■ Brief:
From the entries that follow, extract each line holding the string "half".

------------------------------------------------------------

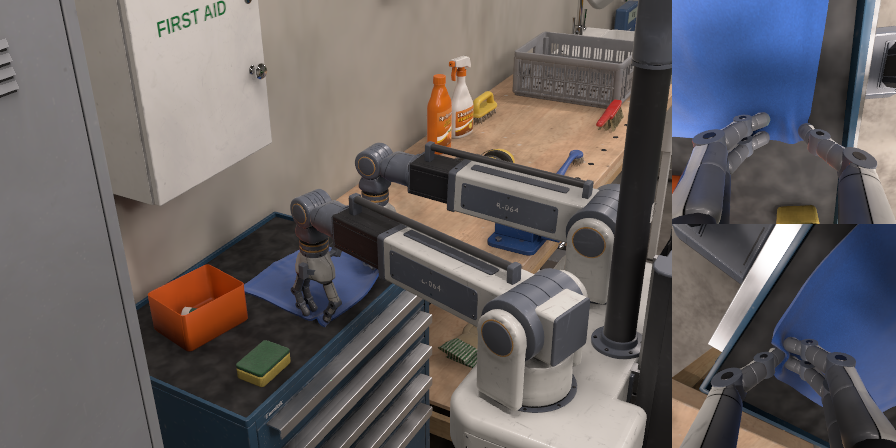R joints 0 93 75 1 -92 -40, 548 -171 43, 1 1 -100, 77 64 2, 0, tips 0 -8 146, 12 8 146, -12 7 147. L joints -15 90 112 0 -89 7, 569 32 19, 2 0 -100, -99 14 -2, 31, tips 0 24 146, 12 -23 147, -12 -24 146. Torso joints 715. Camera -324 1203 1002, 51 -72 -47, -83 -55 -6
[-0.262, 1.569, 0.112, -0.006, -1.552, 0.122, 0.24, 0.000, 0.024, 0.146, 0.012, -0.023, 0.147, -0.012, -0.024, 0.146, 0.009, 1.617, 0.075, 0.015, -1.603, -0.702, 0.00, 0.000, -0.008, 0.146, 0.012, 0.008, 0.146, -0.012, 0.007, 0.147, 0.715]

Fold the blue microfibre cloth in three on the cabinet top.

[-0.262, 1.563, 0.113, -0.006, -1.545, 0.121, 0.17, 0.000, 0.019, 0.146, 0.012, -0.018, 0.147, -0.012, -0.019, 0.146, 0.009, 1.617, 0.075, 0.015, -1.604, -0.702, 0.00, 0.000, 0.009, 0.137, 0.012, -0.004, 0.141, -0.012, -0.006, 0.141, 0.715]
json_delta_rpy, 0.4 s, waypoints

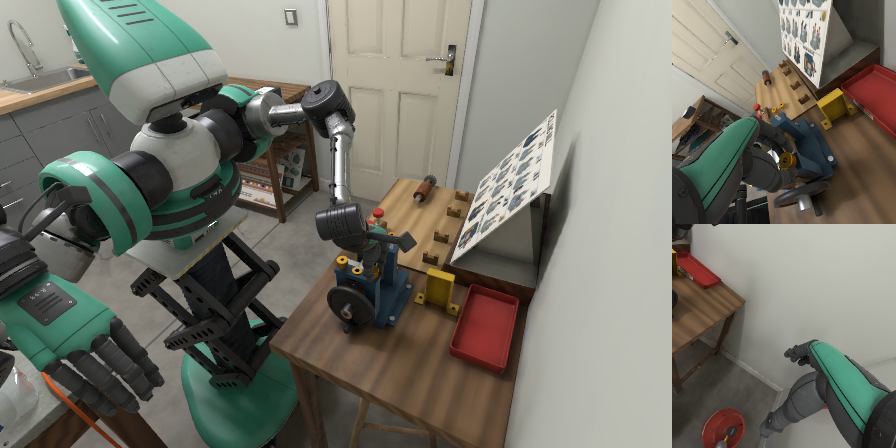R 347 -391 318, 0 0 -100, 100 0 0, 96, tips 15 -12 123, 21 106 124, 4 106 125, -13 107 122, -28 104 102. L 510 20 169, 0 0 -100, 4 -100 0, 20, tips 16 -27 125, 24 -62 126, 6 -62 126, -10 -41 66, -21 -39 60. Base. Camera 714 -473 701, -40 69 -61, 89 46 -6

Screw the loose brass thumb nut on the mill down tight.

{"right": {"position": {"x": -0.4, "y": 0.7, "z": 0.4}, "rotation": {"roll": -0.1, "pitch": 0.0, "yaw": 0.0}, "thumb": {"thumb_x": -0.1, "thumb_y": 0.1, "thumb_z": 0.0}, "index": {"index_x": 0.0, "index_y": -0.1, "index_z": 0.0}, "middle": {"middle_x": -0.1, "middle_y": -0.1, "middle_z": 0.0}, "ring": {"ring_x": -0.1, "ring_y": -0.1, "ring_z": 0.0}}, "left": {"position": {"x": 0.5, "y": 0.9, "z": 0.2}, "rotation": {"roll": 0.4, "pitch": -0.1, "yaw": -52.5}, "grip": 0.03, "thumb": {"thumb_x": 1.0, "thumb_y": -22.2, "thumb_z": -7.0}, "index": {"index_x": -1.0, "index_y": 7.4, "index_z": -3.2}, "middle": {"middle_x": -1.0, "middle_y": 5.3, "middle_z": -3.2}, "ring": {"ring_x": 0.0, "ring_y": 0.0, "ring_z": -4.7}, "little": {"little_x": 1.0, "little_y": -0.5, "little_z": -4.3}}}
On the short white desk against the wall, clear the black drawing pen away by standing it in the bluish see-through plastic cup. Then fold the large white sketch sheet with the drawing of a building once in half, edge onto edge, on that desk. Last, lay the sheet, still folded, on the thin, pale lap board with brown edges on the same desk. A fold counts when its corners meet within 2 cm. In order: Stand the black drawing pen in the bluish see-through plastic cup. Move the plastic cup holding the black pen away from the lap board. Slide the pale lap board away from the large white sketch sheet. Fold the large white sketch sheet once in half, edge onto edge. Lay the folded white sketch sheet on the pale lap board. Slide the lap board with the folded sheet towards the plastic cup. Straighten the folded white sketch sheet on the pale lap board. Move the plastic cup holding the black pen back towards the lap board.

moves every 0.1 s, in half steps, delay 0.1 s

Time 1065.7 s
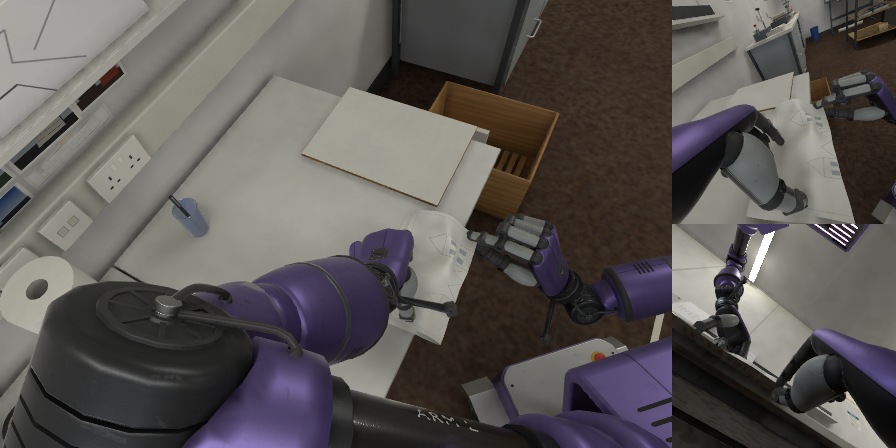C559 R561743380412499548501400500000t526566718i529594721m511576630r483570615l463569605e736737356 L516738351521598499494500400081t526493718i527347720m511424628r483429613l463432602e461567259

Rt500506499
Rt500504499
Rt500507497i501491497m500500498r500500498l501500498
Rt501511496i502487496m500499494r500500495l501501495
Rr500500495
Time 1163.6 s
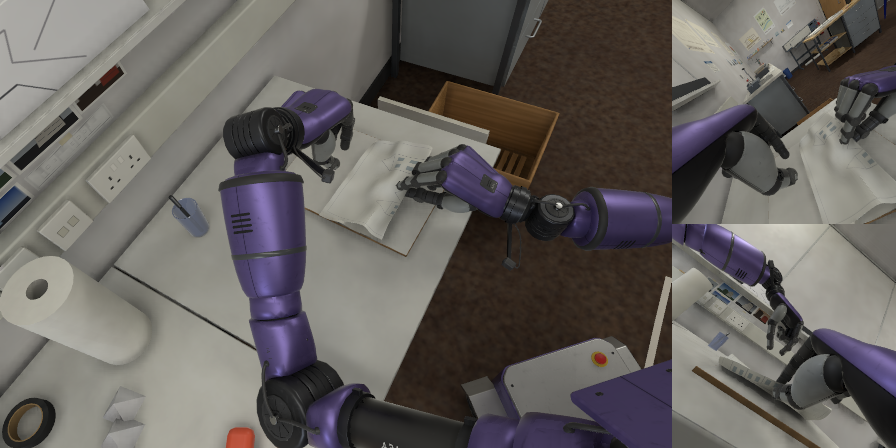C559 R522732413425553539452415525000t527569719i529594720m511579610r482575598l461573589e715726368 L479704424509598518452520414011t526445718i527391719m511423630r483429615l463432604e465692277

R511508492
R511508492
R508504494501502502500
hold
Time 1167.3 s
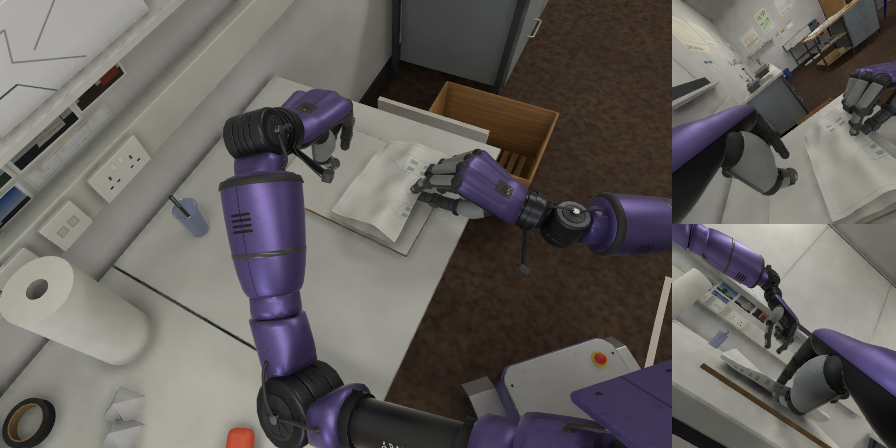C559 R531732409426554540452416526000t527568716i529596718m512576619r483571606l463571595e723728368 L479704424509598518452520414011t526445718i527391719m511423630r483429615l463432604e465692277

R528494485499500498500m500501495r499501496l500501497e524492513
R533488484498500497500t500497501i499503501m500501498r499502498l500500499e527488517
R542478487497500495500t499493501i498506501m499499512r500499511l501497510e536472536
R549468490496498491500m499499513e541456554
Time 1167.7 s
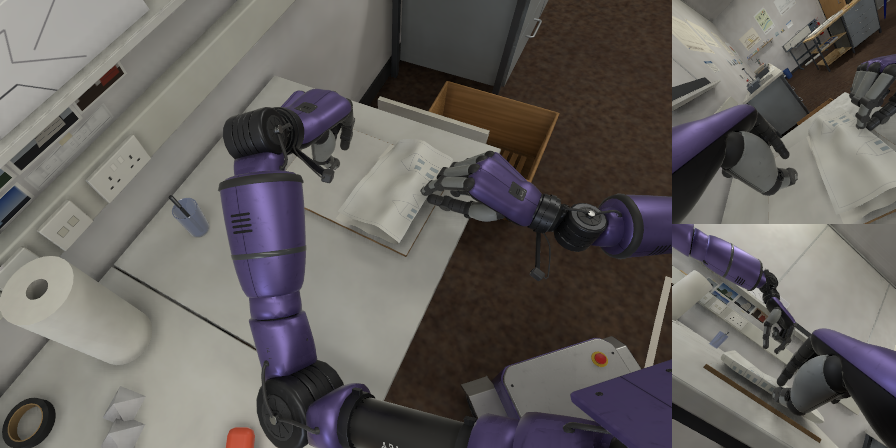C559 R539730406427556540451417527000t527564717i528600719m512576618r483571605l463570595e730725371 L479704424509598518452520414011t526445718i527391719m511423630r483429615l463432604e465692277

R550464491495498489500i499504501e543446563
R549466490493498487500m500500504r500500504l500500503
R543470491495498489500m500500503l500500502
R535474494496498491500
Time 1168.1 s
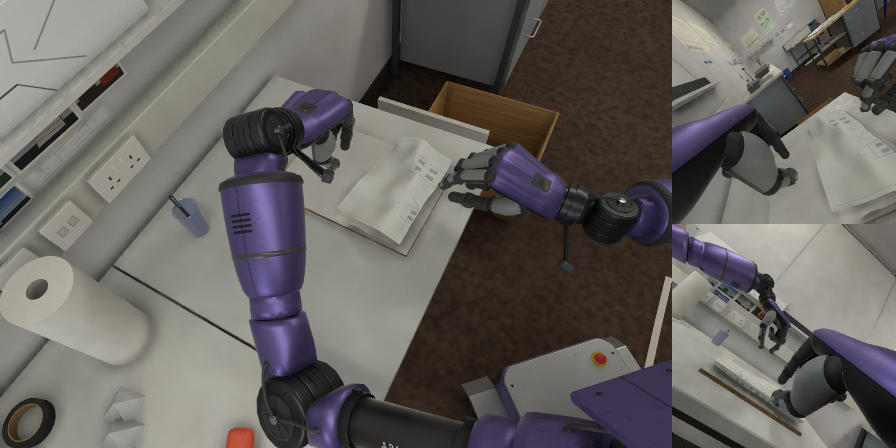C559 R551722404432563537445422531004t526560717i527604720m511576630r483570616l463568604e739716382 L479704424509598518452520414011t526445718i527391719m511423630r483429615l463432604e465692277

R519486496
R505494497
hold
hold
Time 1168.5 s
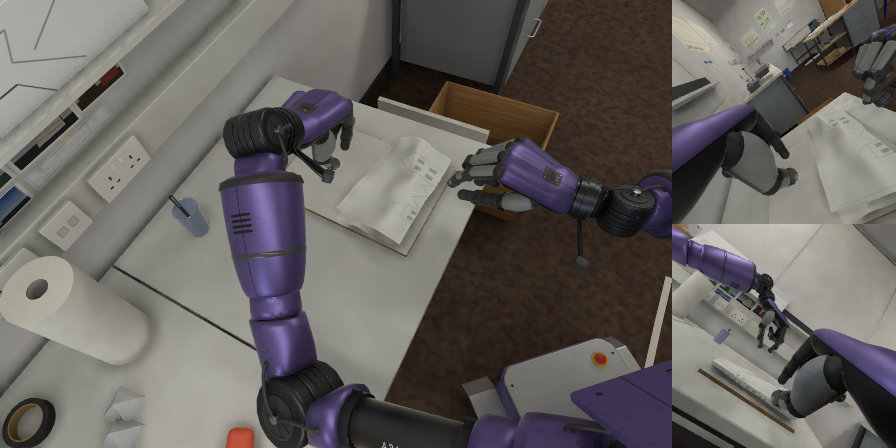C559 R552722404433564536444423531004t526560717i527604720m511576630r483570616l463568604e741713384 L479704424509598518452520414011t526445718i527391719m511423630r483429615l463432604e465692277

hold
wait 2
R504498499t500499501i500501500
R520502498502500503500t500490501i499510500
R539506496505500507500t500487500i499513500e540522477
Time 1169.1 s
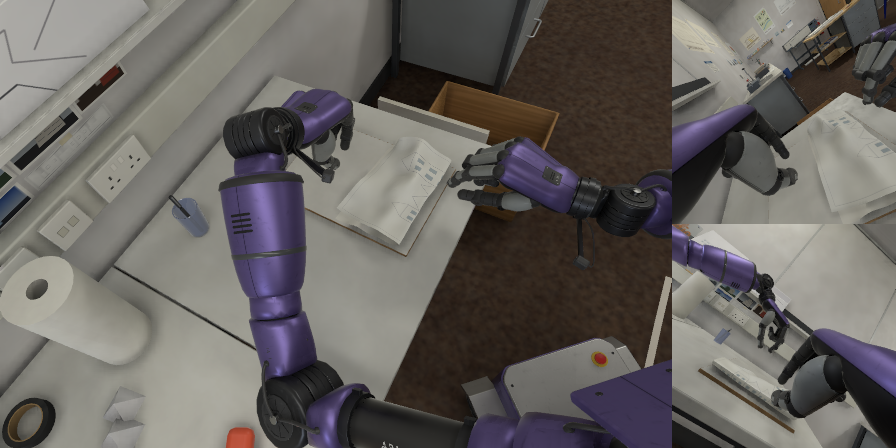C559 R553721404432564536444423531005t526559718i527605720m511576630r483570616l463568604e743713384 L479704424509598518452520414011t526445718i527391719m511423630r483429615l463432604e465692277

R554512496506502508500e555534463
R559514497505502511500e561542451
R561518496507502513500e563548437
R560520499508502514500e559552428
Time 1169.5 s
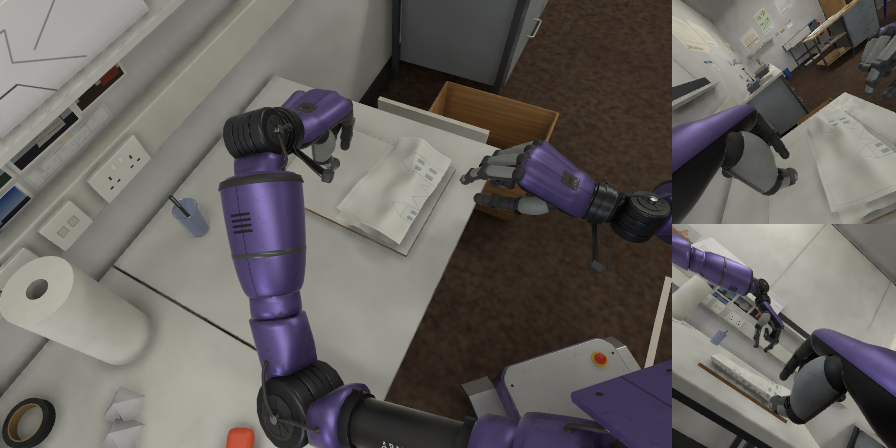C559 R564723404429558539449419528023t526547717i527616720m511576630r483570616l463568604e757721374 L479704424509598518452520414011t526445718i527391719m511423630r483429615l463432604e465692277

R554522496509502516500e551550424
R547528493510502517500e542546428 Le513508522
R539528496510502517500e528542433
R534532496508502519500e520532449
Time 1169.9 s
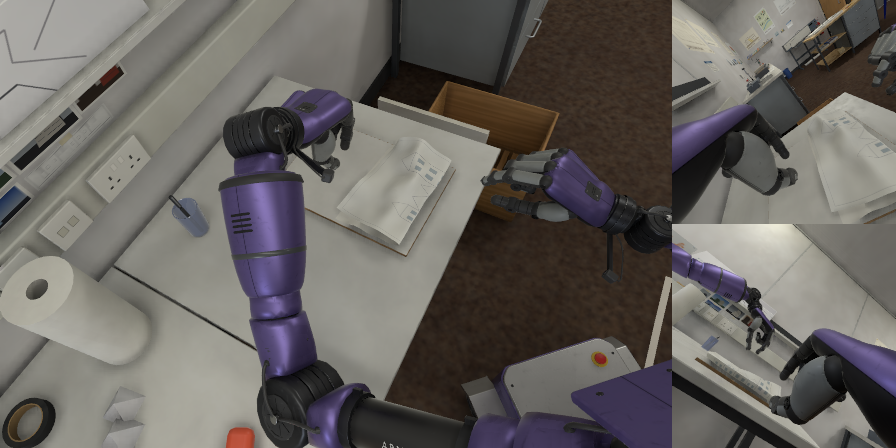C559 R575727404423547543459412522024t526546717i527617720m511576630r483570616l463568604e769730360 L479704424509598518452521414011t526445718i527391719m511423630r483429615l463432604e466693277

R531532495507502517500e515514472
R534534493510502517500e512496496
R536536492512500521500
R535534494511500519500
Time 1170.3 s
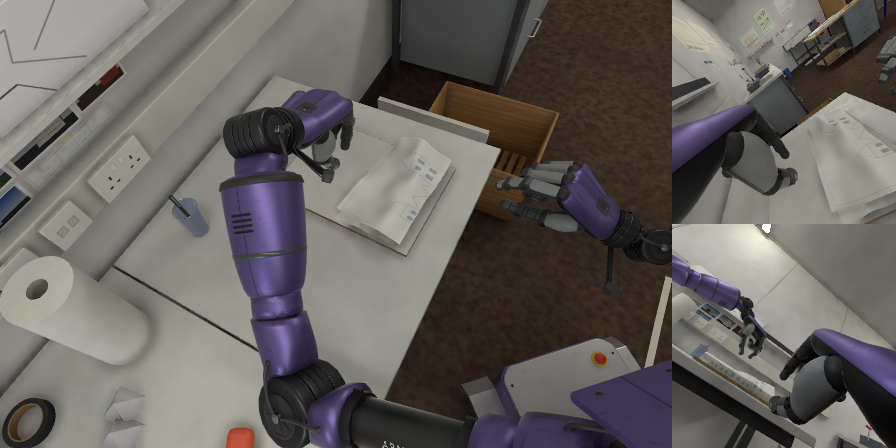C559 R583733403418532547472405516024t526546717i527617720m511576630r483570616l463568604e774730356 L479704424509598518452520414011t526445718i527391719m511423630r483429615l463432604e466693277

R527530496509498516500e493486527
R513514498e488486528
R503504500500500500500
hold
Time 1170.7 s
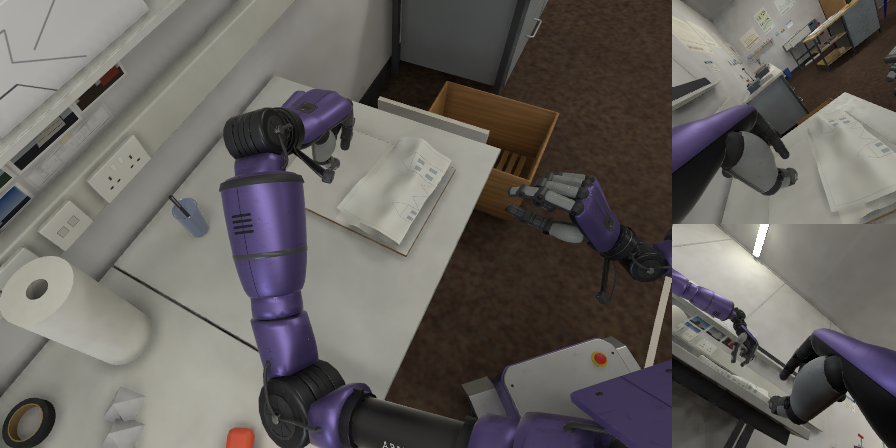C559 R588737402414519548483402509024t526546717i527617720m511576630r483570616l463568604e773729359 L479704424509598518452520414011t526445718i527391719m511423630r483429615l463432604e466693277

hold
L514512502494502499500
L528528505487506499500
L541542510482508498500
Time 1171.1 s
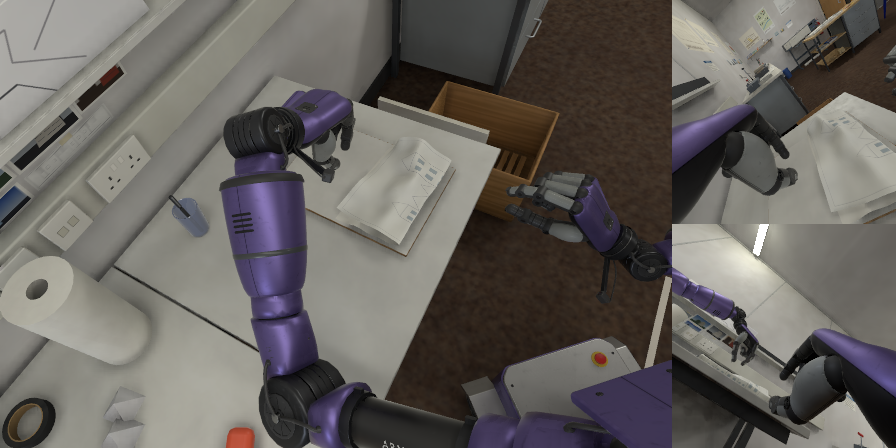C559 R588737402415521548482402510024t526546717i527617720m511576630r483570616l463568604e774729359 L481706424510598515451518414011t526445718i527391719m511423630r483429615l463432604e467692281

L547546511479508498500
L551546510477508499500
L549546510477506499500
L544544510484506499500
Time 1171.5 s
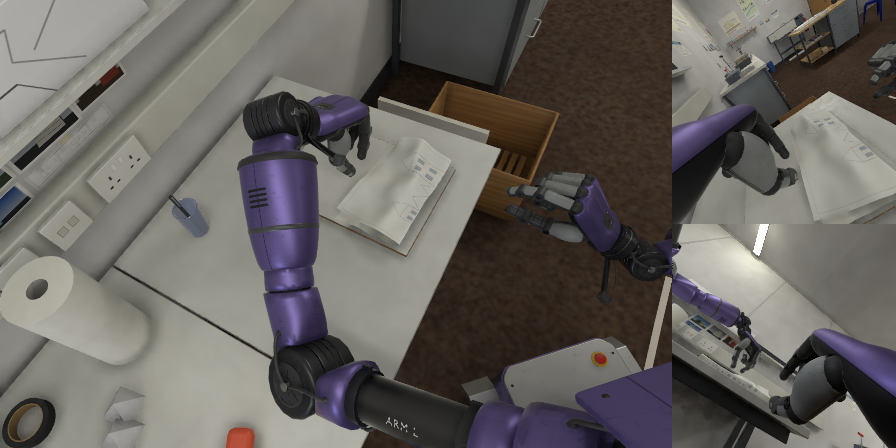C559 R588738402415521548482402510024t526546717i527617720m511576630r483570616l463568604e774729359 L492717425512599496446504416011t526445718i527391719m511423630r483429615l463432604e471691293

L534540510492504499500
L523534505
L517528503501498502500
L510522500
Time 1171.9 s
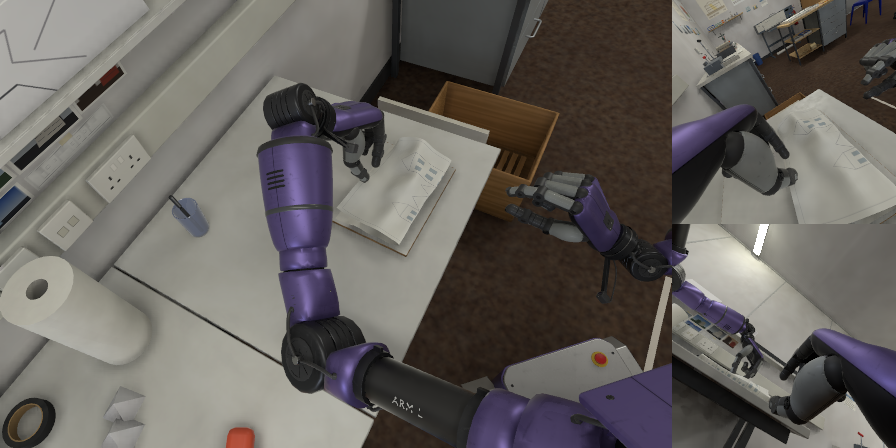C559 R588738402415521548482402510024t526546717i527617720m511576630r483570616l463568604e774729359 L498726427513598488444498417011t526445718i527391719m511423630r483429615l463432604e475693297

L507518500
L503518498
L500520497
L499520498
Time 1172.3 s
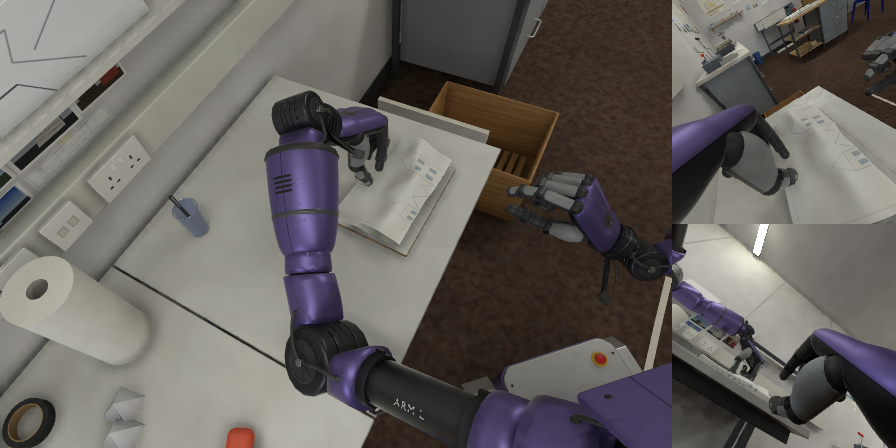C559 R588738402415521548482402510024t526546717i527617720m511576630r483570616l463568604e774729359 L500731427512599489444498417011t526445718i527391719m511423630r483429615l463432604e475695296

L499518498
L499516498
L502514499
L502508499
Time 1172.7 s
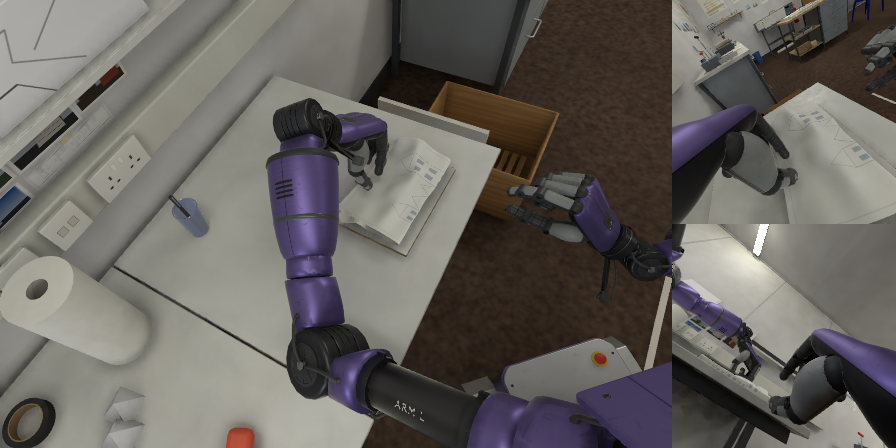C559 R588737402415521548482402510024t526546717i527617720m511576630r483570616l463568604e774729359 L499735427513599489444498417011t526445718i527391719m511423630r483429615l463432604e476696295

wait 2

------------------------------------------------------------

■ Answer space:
On the short white desk against the wall, clear the black drawing pen away by standing it in the bluish see-through plastic cup. Then fold the large white sketch sheet with the drawing of a building once in half, edge onto edge, on that desk. Last, lay the sheet, still folded, on the thin, pale lap board with brown edges on the same desk. A fold counts when its corners meet within 2 cm. In order: Stand the black drawing pen in the bluish see-through plastic cup. Move the plastic cup holding the black pen away from the lap board. Slide the pale lap board away from the large white sketch sheet. Fold the large white sketch sheet once in half, edge onto edge. Lay the folded white sketch sheet on the pale lap board. Slide the lap board with the folded sheet towards the plastic cup. Straighten the folded white sketch sheet on the pale lap board. Move the plastic cup holding the black pen back towards the lap board.
moves every 0.1 s, in half steps, delay 0.1 s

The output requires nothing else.